Just before the release of the album the band underwent a sell-out UK tour titled Intense Emotions Review, with support from comedian Keith Allen. After the album's release, a new Dexys single titled "Keep It Part Two (Inferiority Part One)", which was a reworking of the album track "Keep It" with new lyrics written by Rowland, was released in October 1980 but did not chart.

===Reissues===
Searching for the Young Soul Rebels has been reissued with bonus tracks three times. First, in 1996, the eleven tracks plus seven tracks from singles that Dexys had released on EMI were issued as part of an 18-song collection entitled It Was Like This; however, the two sides of Dexys' first single ("Dance Stance" b/w "I'm Just Looking") were included in the original, Bernie Rhodes-produced versions (with Bobby Ward on drums), not the re-recorded Wingfield-produced versions on the album. Then, a remastered edition of the album was released in 2000 for its 20th anniversary, including two additional tracks: the music videos for "Geno" and "There, There, My Dear". Most recently, a deluxe 30th Anniversary Special Edition was released in 2010 including a bonus disc of outtakes and demos, which includes all of the bonus tracks issued with It Was Like This (tracks 3–8 and 19 on the bonus disk) as well as additional BBC live and demo recordings.

===Packaging===
The album cover features a photograph of a 13-year-old Irish Catholic boy carrying his belongings after being forced from his home in Belfast, Northern Ireland because of civil unrest in 1971. The photo was included in the Evening Standard the next day and was picked up by the band nine years later. The boy later identified himself as Anthony O'Shaughnessy. He stated that "There were tensions simmering for about three days. People did not know what was going to happen. I thought it was a dream and in the morning everything would be okay, I don't even remember the photographer doing the picture." Upon the choice of the image Rowland explained "I wanted a picture of unrest. It could have been from anywhere but I was secretly glad that it was from Ireland." The original sleeve also contained an account of the band's history along with various phrases printed with the song titles, including quotes from Brendan Behan's book Borstal Boy and the Book of Psalms.

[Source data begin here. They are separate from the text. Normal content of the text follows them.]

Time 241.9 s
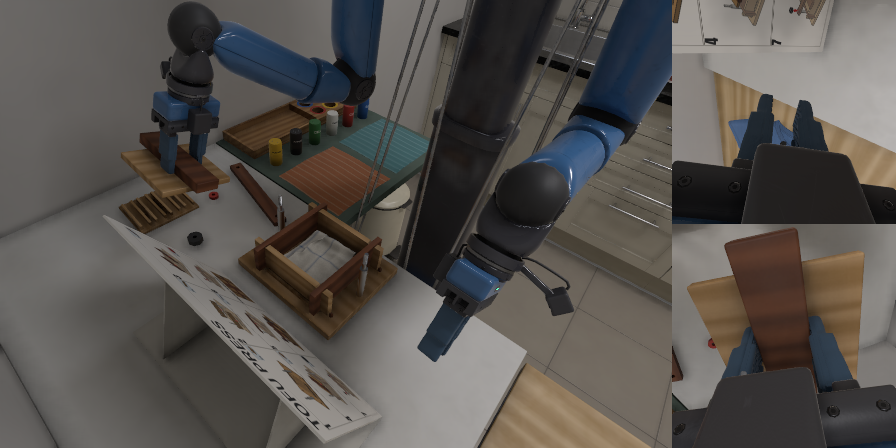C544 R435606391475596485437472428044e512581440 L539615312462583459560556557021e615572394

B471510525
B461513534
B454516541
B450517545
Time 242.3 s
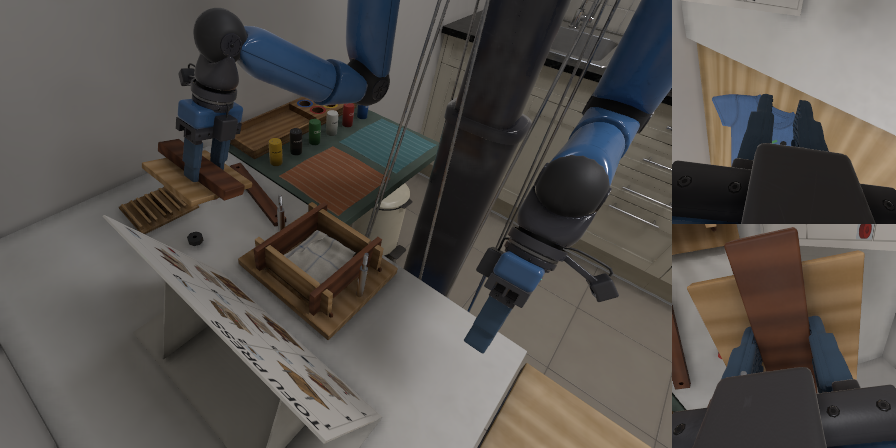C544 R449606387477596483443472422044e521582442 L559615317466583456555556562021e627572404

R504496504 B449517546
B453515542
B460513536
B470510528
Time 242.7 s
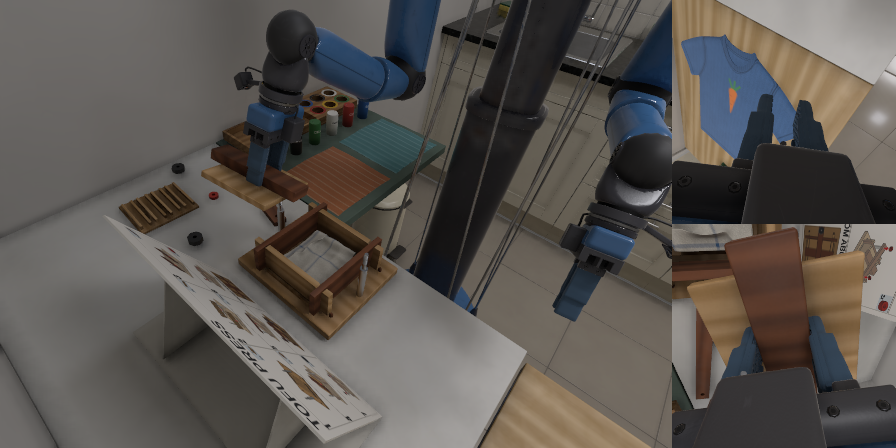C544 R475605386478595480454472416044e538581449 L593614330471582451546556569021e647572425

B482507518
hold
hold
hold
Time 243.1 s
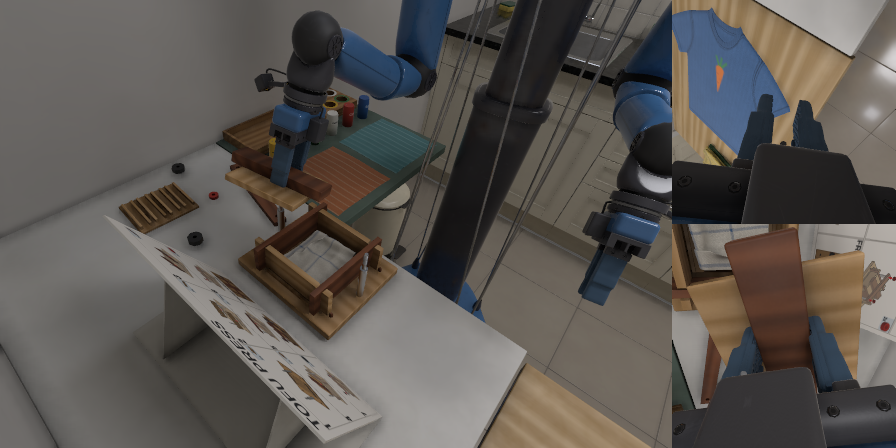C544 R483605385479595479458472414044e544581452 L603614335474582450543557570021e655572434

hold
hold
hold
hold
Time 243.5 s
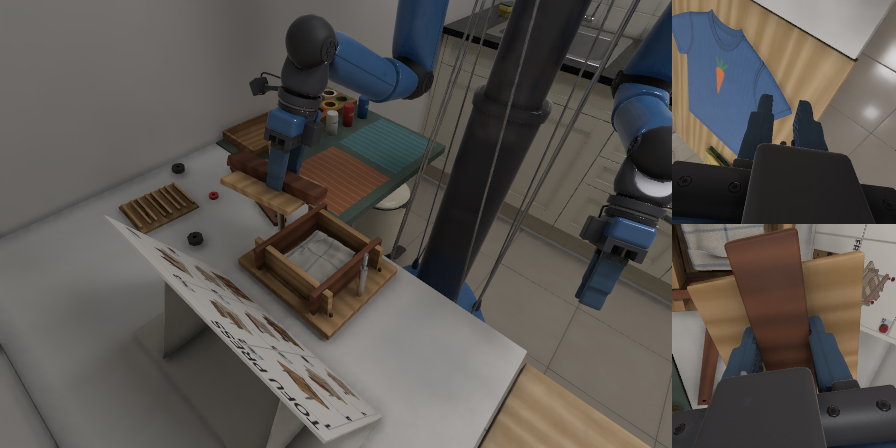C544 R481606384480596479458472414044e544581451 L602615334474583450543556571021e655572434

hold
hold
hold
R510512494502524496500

The figure on the left-hand side (with the long hair) is reputed to be Robert Bates, later a member of the Shankill Butchers.

==Reception==

Searching for the Young Soul Rebels was released to positive reviews from music critics. In NME, Danny Baker deemed it one of the "finest" albums of its era, while in Sounds, Alan Lewis applauded Dexys Midnight Runners for offering a modern spin on 1960s soul music. At the end of 1980, Melody Maker listed Searching for the Young Soul Rebels as one of the year's best albums, while NME ranked it the tenth best album of the year. Smash Hits reviewer David Hepworth, however, was dismissive of the record and stated that "potentially good songs are dragged down by mannered vocals and would-be epic arrangements", while in the United States, David Fricke of Rolling Stone found the band's take on soul music subpar and marred by Rowland's excessive "affectations". American critic Robert Christgau was somewhat more enthusiastic, writing, "There are horn interjections that make me laugh out loud at their perfectly timed wrong rightness, and with Kevin Rowland quavering through his deeply felt poesy and everybody else blaring away, I enjoy it in much the same way I enjoy a no wave band on a good night".

In the years following its release, Searching for the Young Soul Rebels has been widely acclaimed by critics. AllMusic critic Ned Raggett remarked that on the album, Rowland "takes a role that Morrissey would have in 1985 and Jarvis Cocker in 1995 – the unexpected but perfect voice to capture a time and moment in the U.K – the return of 'soul' to English rock music at the dawn of Thatcherism." Daryl Easlea of BBC Music wrote that "Young Soul Rebels – fierce, raging and passionate – remains one of the greatest debut albums of all time". In a retrospective review following the album's 2010 reissue, Graeme Thomson of Uncut concluded that "ultimately, the myth-making around Kevin Rowland tends to obscure the fact that he's been responsible for some truly soul-scorching music", and that "at 30 years of age, Searching for the Young Soul Rebels continues to burn." Tom Ewing, writing in Pitchfork, praised it as Dexys Midnight Runners' "tightest and most consistent" record, while Drowned in Sounds Neil Ashman called it "damned near perfect." In Mojo, Johnny Rogan called Searching for the Young Soul Rebels "the most incandescent and refreshing record" of 1980.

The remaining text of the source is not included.